Stock Volatility and Risk for Beginners For example here one can find the volatilities of stocks and indices: http://www.optionstrategist.com/calculators/free-volatility-data One can also compute it yourself if one collects the daily closing stock prices in a database or Excel table. Below, the column "hv100" means the historical volatility over the last 100 days. IBM is of course the computer giant company. SPY is the S&P500 index, ie the average index over 500 companies listed in the S&P list. Code: Symbol (option symbols) hv20 hv50 hv100 DATE curiv Days/Percentile Close ---------------------------------------------------------------------------------------- IBM 32 27 25 160219 21.85 600/ 87%ile 133.08 SPY 22 21 18 160219 16.77 600/ 88%ile 192.00 Interpretation: Investing in IBM has a 25% risk over a period of 100 days, ie. one can expect that after 100 days the stock price will be most probably between +25% and -25% around the current mean price as of today ($133.08), that is between $99.81 and $166.35. And the following is the formula for computing the daily volatility (using year = 252 trading days): DailyVola% = AnnualVola% * sqrt(1 / 252) If we assume that the annual volatility of IBM is 25% then: DailyVola% = 25 * sqrt(1 / 252) = 1.57% With that formula one can also compute the weekly vola: WeeklyVola% = 25 * sqrt(5 / 252) = 3.52% And of course also the monthly vola: MonthlyVola% = 25 * sqrt(21 / 252) = 7.22% As said: volatility means the deviation in percent around the mean price, ie. up or down. As said: vola% can also be interpreted as the risk% of the investment.
My system is a so called basket trading system; it uses a basket of many stocks, at least 15 different titles (10 actively traded, 5 are spare). This has todo with diversification, ie. sharing/distributing the risks equally among all titles. And: it is not a stock trading system, it's an options trading system. I have posted some annual results using upto 57 titles, just look up in the other thread.

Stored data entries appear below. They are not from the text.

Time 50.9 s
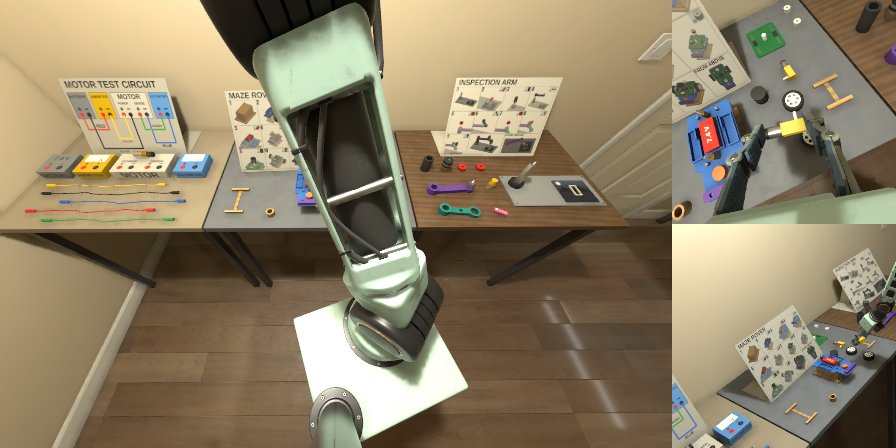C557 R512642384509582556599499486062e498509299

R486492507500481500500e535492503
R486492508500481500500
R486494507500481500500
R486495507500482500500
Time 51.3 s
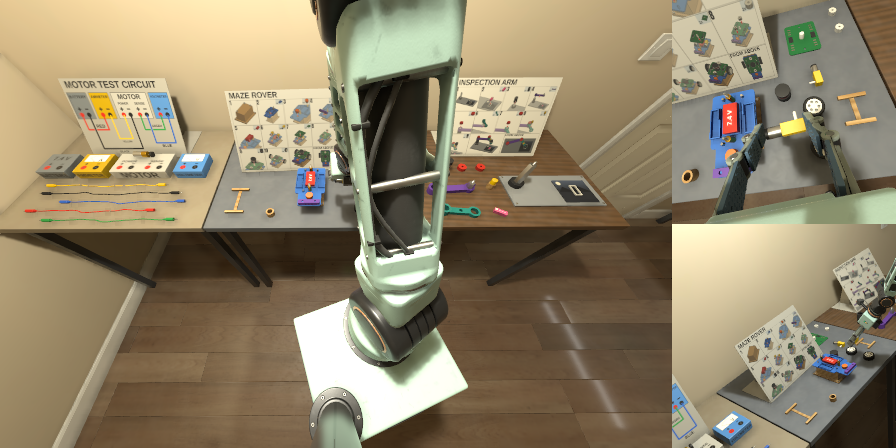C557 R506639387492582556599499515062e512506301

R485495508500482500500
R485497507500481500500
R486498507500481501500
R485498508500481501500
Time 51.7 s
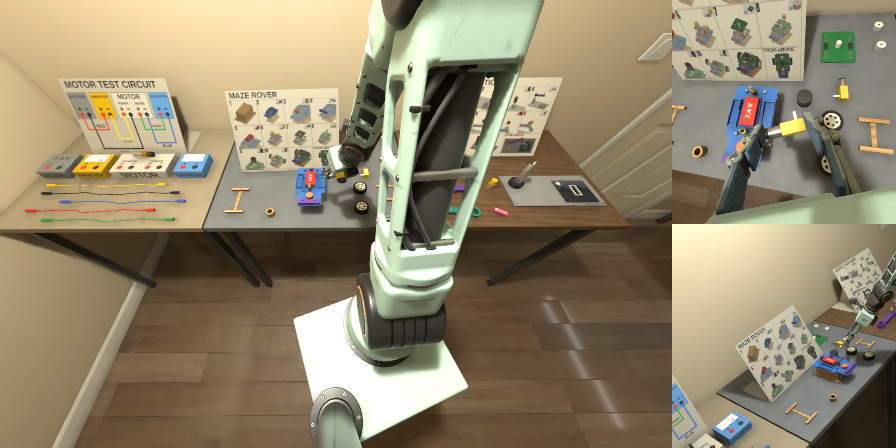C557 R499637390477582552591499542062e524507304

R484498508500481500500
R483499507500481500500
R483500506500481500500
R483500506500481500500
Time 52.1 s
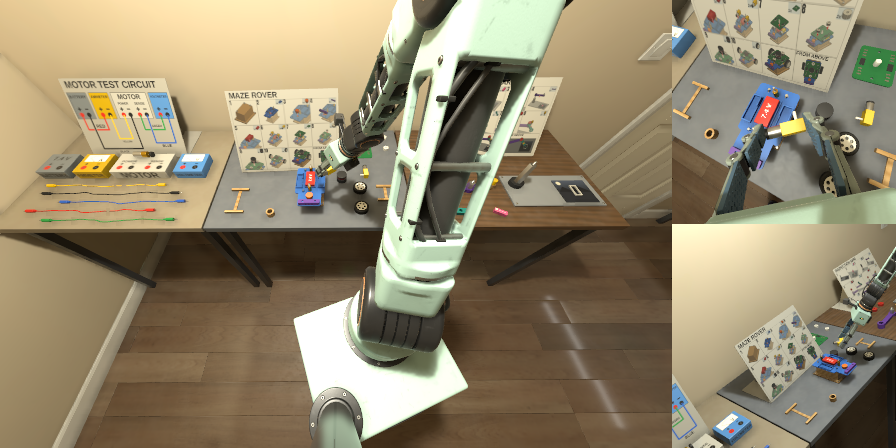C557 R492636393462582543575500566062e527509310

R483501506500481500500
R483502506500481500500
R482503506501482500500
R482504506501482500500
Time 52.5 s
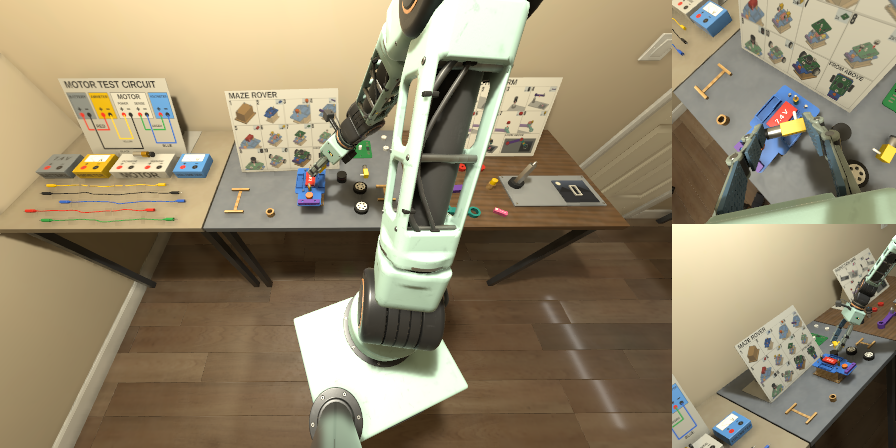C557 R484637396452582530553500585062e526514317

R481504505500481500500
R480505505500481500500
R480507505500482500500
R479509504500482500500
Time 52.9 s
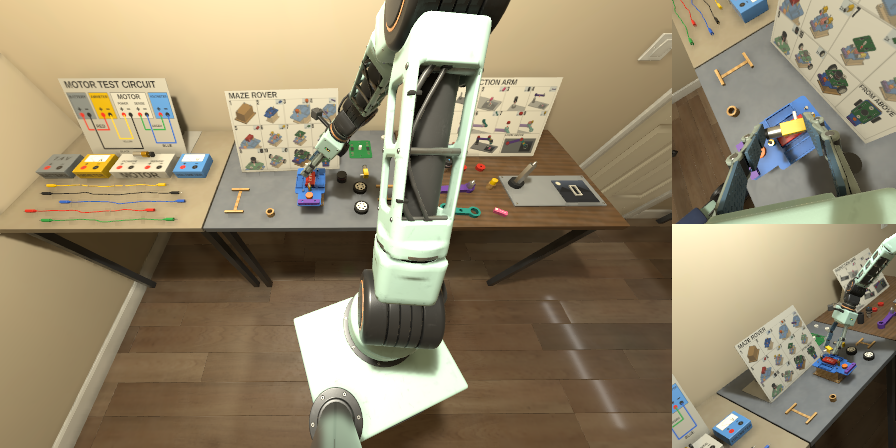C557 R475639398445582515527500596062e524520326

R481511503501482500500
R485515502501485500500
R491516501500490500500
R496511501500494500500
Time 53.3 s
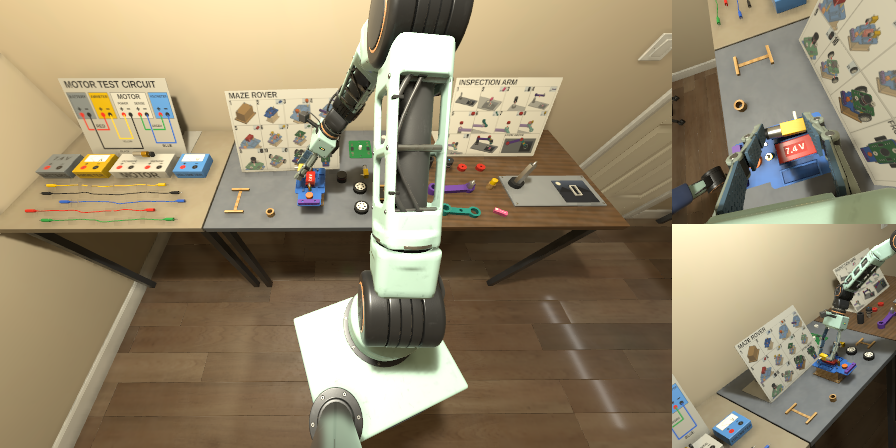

Sure I will, I'm currently working on the IB API connection for this. Btw, in the previous posting I wrote 57, but that is a typo, it should be 67.
As said these 2 are not enough, it would trade at least 8 more companies. As said: it is an options system. As said: this is a basket or portfolio system, it does not prefer any single company; what counts is the net result it makes out of the basket as a whole. But yes, I can add these 2 to the list.
I don't understand. How do you come to such a conclusion? Of course does it work with any stock if the stock just fullfills some basic criteria: liquidity & volume, and a moderate volatility. Ie. it should not trade flat the whole day or week, because in this case there is no movement and the options lose time value... (but the system detects such cases). The other extreme, too much volatility, isn't healty as well because that means too much risk, ie. the drawdown can get bigger. Historical stock volatility in the range of about 10 to 40% is acceptable for my own risk tolerance. I guess you mean by "winner or loser" that the stock rises or falls. Short answer: yes, because it trades both sides (by using long Calls and long Puts).